The difference being of course that I have been to London far too many times (most recent a week ago) and most of them don't even know where Hill is let alone have actually been here.
Going to London for a football match is a lot different to living there for over 40 years. You can look down an average terraced street but when you go through the doors the insides can be absolutely stunning.
London is the undisputed economic power house of this country (unfortunately). It's also the undisputed cess pit. I feel we provincials are fed too much of the former and too little of the latter.
**** me you've gone native We have this discussion every couple of months or so, and all the usual exiles apologetically pipe up for their new home. Everyone up here is sick to the back teeth of hearing the virtues of London extolled by any number of self-interested turds, BoJo's latest 'interesting' gaffe, Tube strikes, house prices and the like. Up here and to anyone outside the M25 no one really gives a ****- we all have our local news to digest and yours is not of national interest. How does it feel to be in a place where you pay over the odds for everything, where rip offs continually stalk the unwary, where the air is foul, where the water has been pissed-out at least times, where pretentiousness and vanity are lauded etc etc etc. If you enjoy living down there, good luck to you.
I heard something similar recently, but I think it was about us and Swansea having played each other in all divisions.
People defending London are generally reduced to pointing out what it's near rather than what's near them. If the same argument was applied elsewhere, within the same travelling time range, most places would blow London into a cocked hat.
Shooter Hill- what a dump that is. CAFC/MFC territory peopled by shady characters pushed out of Deptford, New X & Lewisham. SE london alone has more **** areas than the whole of Yorkshire: Kidbrooke, Eltham, Plumstead, Thamesmead etc
sell your three bedroomed semi in the suburbs of Hull and see what you get in those "Nicer" parts though !!!
London is like a country within itself, as such it has some great areas and some **** ones. I've lived in Finsbury Park, Crouch End, Woodgreen, Wembley, Tooting and Clapham. Crouch End and Clapham were amongst the best places I've ever lived, Wembley was without doubt the worst(closely followed by Huddersfield, where I lived for six months and hated every minute).

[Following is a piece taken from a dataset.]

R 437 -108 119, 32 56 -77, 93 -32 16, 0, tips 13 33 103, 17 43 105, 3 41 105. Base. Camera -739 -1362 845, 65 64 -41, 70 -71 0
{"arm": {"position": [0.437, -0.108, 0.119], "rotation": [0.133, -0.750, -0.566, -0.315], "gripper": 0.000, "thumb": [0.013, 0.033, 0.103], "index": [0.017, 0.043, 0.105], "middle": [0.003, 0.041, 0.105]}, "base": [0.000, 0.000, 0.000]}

While I was young I really enjoyed it, but as soon as I had kids I wanted them raised here, so I moved back and commuted for twenty years before also moving the business here.
It's funny that people who come down to watch a game of football a few times a year think they have more knowledge of a place than somebody who has lived there for 40-odd years. Never mind the environment then but what about the people. I like the people from Hull but if you go out in Hull you have a pretty good idea what the women are like. If you go out in London you can meet women from all over the world. A woman from Finland is totally different to a woman from Brazil.
I know plenty of people who moved down there when young (and jobless),and after about ten years when they had a bit of brass, wanted out as it was becoming too hectic, stressful and crime-infested. Most amusing of all is the conceit that London 'pays for' the rest of the country, conveniently forgetting the countless thousands of creative provincials it has sucked out of the rest of the country, thus impoverishing us all.
I moved to London and stayed in Earls Court for a week and then three years in Gospel Oak which had Hampstead Heath, Hampstead, Highbury, Kentish Town and Camden Town right next door and you could walk/bus/taxi it from central London. I then moved to Hampstead Garden Suburb for a year which was boring but I was supposed to be studying for my finals. I then moved south to Clapham, then Raynes Park, Southfield and now I'm at Colliers Wood. When I was younger I preferred north London near to central London but now I'm older I prefer south west London. You might criticise places like Wembley and east London but I kept away from those places because there are plenty of great places. I knew people who lived very near to Hyde Park and Bloomsbury even when they were training to be accountants. You might say things are expensive in London but you can earn a lot more as well. Some goods and services may cost 50% more in London but you can easily earn three times in London what you can in Hull. If you are on a tight budget in London there's lots of things going on that are free or very cheap.
I prefer to live in London, I work from home, walk downstairs to my office which looks onto my garden. I can walk to the local shops and restaurants and take a drive to Wimbledon Common, Richmond Park or the countryside. I know you can get to the countryside easily from Hull but there's more of a leisure industry in and around London catering for your needs.